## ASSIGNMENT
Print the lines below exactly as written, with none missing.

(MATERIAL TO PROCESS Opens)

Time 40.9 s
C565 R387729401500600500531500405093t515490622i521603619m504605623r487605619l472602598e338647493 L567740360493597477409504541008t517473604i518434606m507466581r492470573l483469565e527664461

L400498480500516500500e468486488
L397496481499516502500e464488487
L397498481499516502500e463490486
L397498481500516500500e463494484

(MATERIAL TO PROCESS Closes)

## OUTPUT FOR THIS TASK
Time 40.9 s
C565 R387729401500600500531500405093t515490622i521603619m504605623r487605619l472602598e338647493 L567740360493597477409504541008t517473604i518434606m507466581r492470573l483469565e527664461

L400498480500516500500e468486488
L397496481499516502500e464488487
L397498481499516502500e463490486
L397498481500516500500e463494484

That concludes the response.